| Rank | Model Name | Score | Provider | License | Dimensions | Link |
|---|---|---|---|---|---|---|
🥇1 | text-embedding-3-large | 95.1 | OpenAI | Proprietary | 3072 | — |
🥈2 | Voyage AI v2 | 93.8 | Voyage AI | Proprietary | 1536 | — |
🥉3 | Cohere embed-v3 | 92.4 | Cohere | Proprietary | 1024 | — |
4 | E5-mistral-7b-instruct | 90.7 | Microsoft | Open Source | 4096 | — |
5 | BGE-large-en-v1.5 | 89.2 | BAAI | Open Source | 1024 | — |
6 | Jina Embeddings v2 | 87.9 | Jina AI | Open Source | 768 | — |
7 | text-embedding-3-small | 86.5 | OpenAI | Proprietary | 1536 | — |
8 | Nomic embed-text-v1.5 | 85.1 | Nomic AI | Open Source | 768 | — |
9 | GTE-large | 83.8 | Alibaba | Open Source | 1024 | — |
Key Insights
What the data tells us
Voyage leads in quality
Voyage 3 achieves the highest retrieval accuracy (98.5), excelling at semantic search across diverse domains. The model shows consistent performance on both long and short queries.
Open source catching up
Models like BGE-M3 and E5-Mistral-7B prove that open-source embeddings can compete with proprietary options while offering full control and cost efficiency.
Dimensions matter less
Higher dimension count doesn't guarantee better performance. Many top performers use 1024 dimensions, proving efficient architectures beat raw size.
Methodology
How we rank embedding models
Quality scores are based on MTEB (Massive Text Embedding Benchmark) retrieval benchmarks, which evaluate models on semantic search tasks across diverse datasets. Scores are normalized to a 0-100 scale where 100 represents the best performance. We focus on retrieval-specific metrics that matter most for RAG applications.
Testing Process
Each embedding model is evaluated on retrieval tasks from MTEB, including question answering, document retrieval, and semantic similarity. We measure how well models encode semantic meaning for finding relevant documents.
Evaluation Metrics
Primary metrics include nDCG@10 and MRR (Mean Reciprocal Rank) on retrieval tasks. These measure how effectively models place relevant documents at the top of search results.
Score Calculation
Scores are normalized relative to the best-performing model in our tests. A score of 100 represents peak performance, while lower scores indicate proportional decreases in retrieval accuracy.
FAQ
Common questions
- What is an embedding model?
- An embedding model converts text into dense numerical vectors that capture semantic meaning. These vectors enable similarity search, allowing RAG systems to find relevant documents by comparing meaning rather than just keywords.
- How do embedding dimensions affect performance?
- More dimensions can capture more nuanced information, but don't always lead to better results. Models with 768-1536 dimensions often perform as well as larger ones while being faster and more efficient.

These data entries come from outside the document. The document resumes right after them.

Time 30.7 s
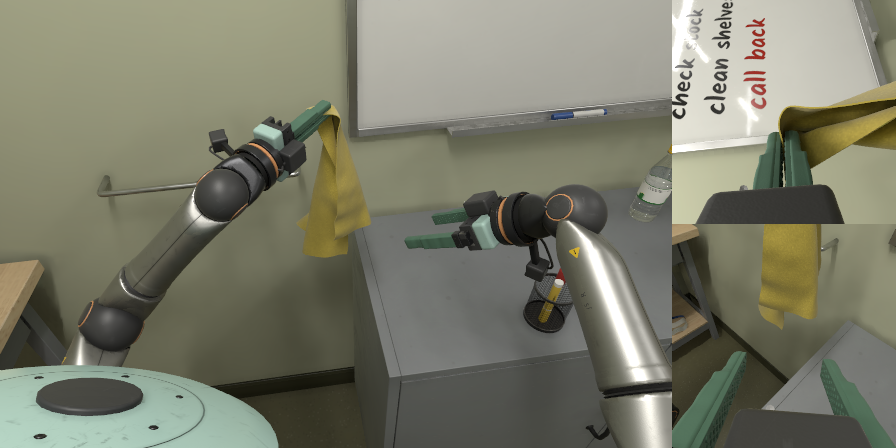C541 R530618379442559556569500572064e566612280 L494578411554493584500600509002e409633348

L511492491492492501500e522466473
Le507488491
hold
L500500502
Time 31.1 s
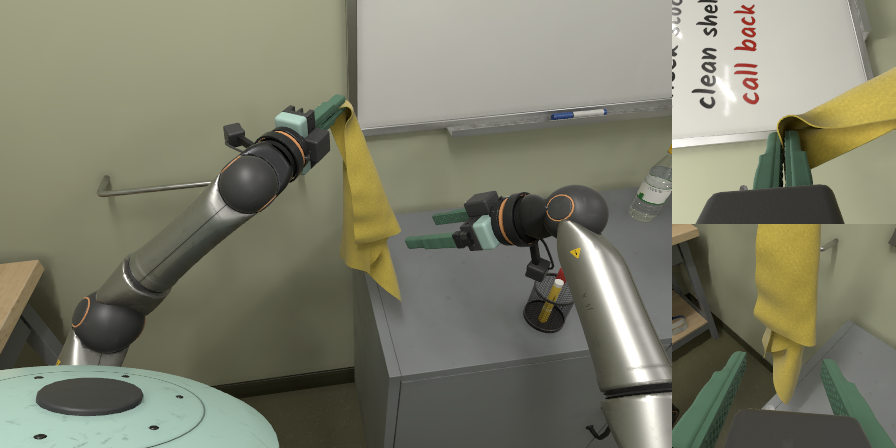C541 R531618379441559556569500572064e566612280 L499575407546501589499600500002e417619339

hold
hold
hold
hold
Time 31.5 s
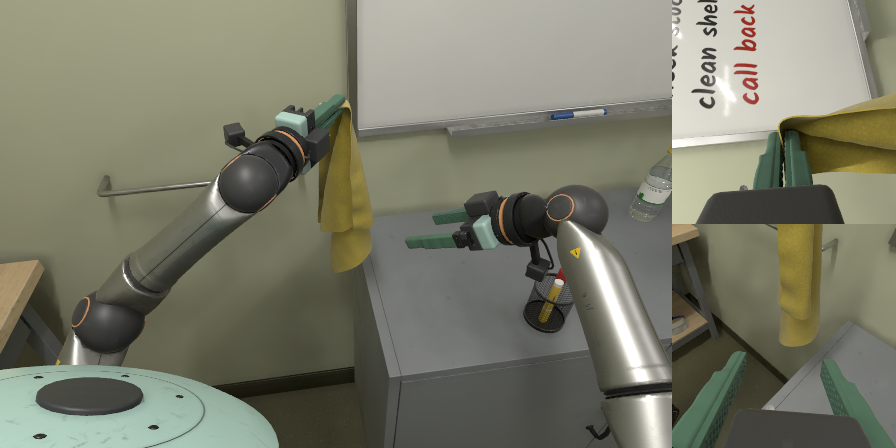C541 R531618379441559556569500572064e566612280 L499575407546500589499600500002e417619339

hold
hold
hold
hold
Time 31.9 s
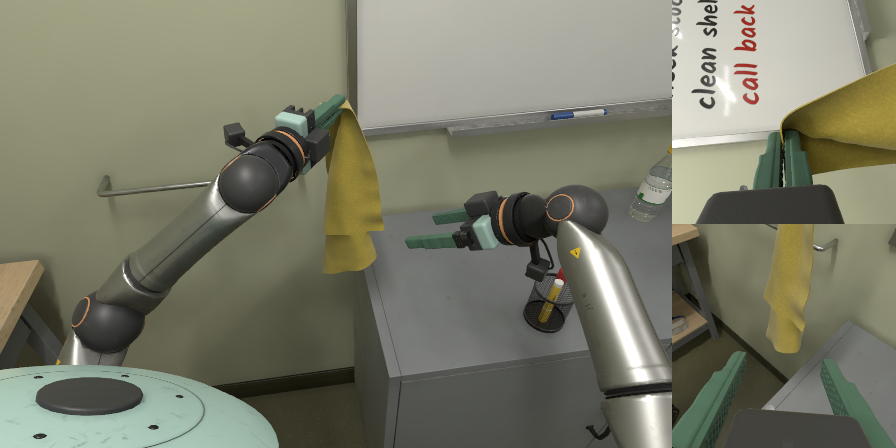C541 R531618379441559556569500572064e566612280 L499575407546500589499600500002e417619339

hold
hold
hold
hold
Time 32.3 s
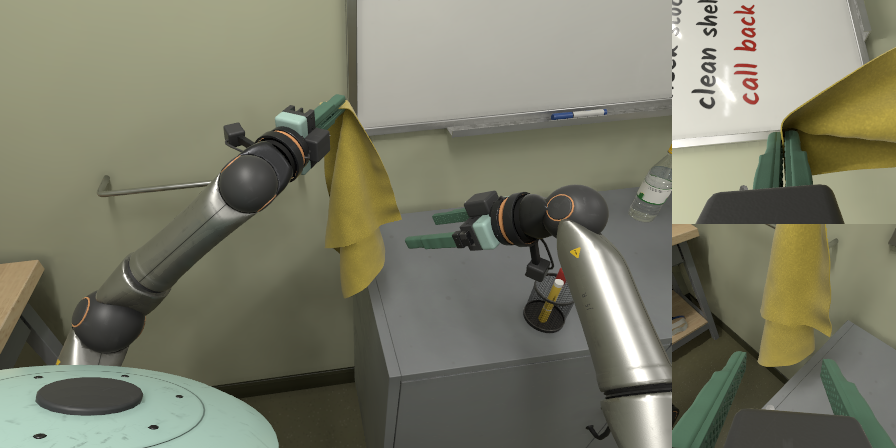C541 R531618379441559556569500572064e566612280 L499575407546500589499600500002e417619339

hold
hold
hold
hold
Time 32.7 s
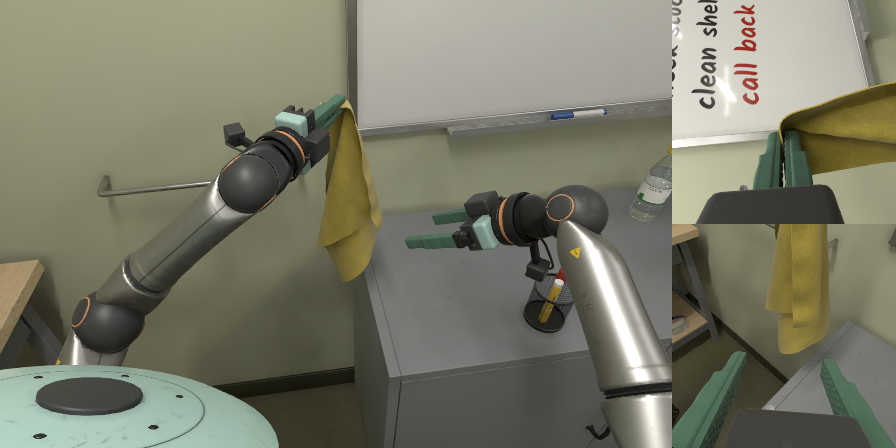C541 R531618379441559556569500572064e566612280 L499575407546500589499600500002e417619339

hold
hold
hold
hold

- Should I use a proprietary or open-source embedding model?
- Proprietary models like Voyage and OpenAI offer top performance with managed infrastructure. Open-source options like BGE-M3 provide strong results with full control and lower long-term costs. Choose based on your accuracy needs and deployment preferences.
- How often should I update my embedding model?
- Upgrading requires re-embedding your entire corpus, which can be time-consuming. Only upgrade when there's a significant performance improvement (5+ points) or when your RAG quality noticeably degrades.